Anatomical and Pathophysiological Basics

An atrial septal defect (ASD) is present when, secondary to a structural defect, there is a broad connection between the right and left atria. Atrial septal defect is differentiated from persistent foramen ovale, which is not hemodynamically relevant.

The shunt causes volume overload of the right heart, as the shunt volume is added to the effective cardiac output, which flows to the right atrium from the caval veins. As a result of this volume overload there is dilatation of the right atrium as well as dilatation and hypertrophy of the right ventricle. Both end-diastolic volume and stroke volume of the right ventricle are therefore larger than in the left ventricle. At the same time there is increased perfusion of the lungs, which with midatrial septal defect can be two to three times the cardiac output of the systemic circulation and in extreme cases can rise five- to six-fold.

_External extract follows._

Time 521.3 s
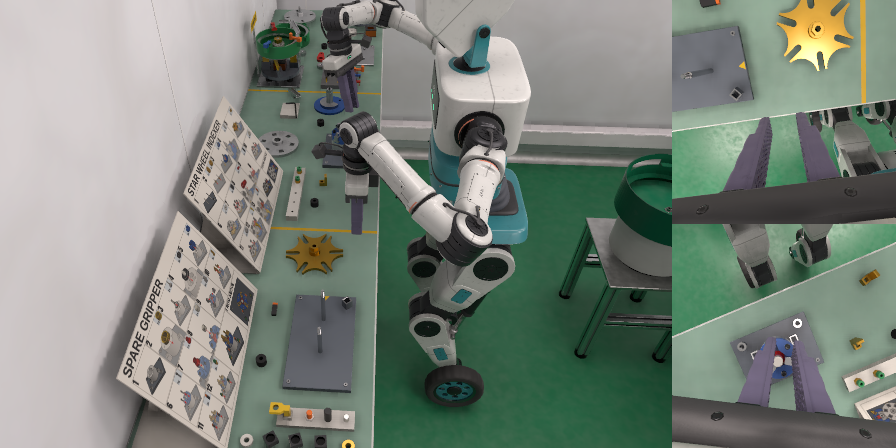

If there are aberrant pulmonary veins, the size of the left-to-right shunt is determined by the vessel diameter and/or by the size of the drainage area of the pulmonary veins.

Indication

Atrial septal defects can usually be diagnosed by auscultation and by echocardiography. The precise anatomy and morphology of the defects can be determined best with transesophageal echocardiography with contrast administration and cardiac MRI; three-dimensional reconstruction of the findings facilitates the planning of an occlusion. If the diagnosis is unambiguous, cardiac catheterization solely to ascertain the diagnosis is therefore not required.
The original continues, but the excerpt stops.